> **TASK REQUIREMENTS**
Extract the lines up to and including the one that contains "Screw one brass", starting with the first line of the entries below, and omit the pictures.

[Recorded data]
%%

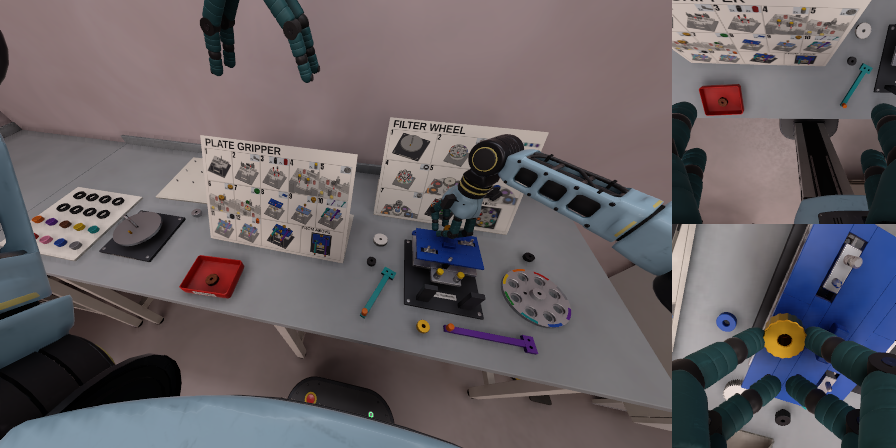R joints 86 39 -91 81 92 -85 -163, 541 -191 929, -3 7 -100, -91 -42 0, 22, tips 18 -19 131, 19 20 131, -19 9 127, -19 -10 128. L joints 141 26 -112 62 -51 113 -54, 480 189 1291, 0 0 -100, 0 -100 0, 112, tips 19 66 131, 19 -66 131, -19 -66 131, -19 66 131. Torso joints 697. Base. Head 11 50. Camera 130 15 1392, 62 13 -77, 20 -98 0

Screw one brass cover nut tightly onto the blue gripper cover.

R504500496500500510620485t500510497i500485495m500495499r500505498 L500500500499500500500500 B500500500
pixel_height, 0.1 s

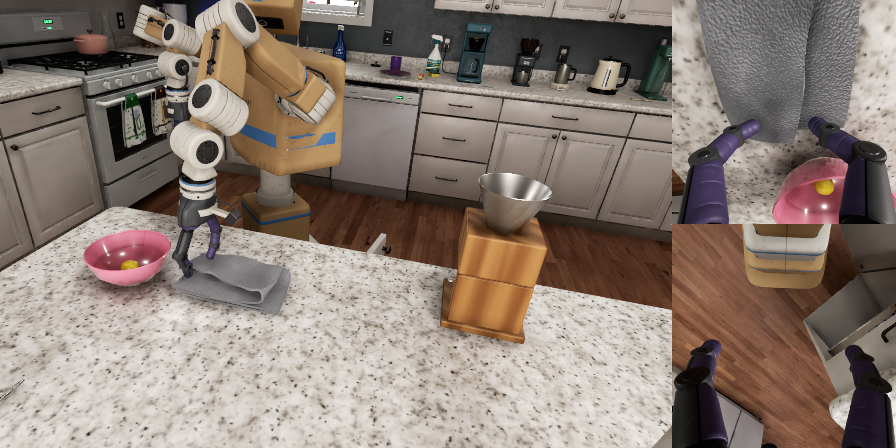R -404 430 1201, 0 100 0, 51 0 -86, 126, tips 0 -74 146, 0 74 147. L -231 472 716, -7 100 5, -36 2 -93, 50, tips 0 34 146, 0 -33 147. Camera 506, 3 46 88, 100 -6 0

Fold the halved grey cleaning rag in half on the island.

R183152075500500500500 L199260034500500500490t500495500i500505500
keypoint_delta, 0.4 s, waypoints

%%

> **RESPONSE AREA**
R joints 86 39 -91 81 92 -85 -163, 541 -191 929, -3 7 -100, -91 -42 0, 22, tips 18 -19 131, 19 20 131, -19 9 127, -19 -10 128. L joints 141 26 -112 62 -51 113 -54, 480 189 1291, 0 0 -100, 0 -100 0, 112, tips 19 66 131, 19 -66 131, -19 -66 131, -19 66 131. Torso joints 697. Base. Head 11 50. Camera 130 15 1392, 62 13 -77, 20 -98 0

Screw one brass cover nut tightly onto the blue gripper cover.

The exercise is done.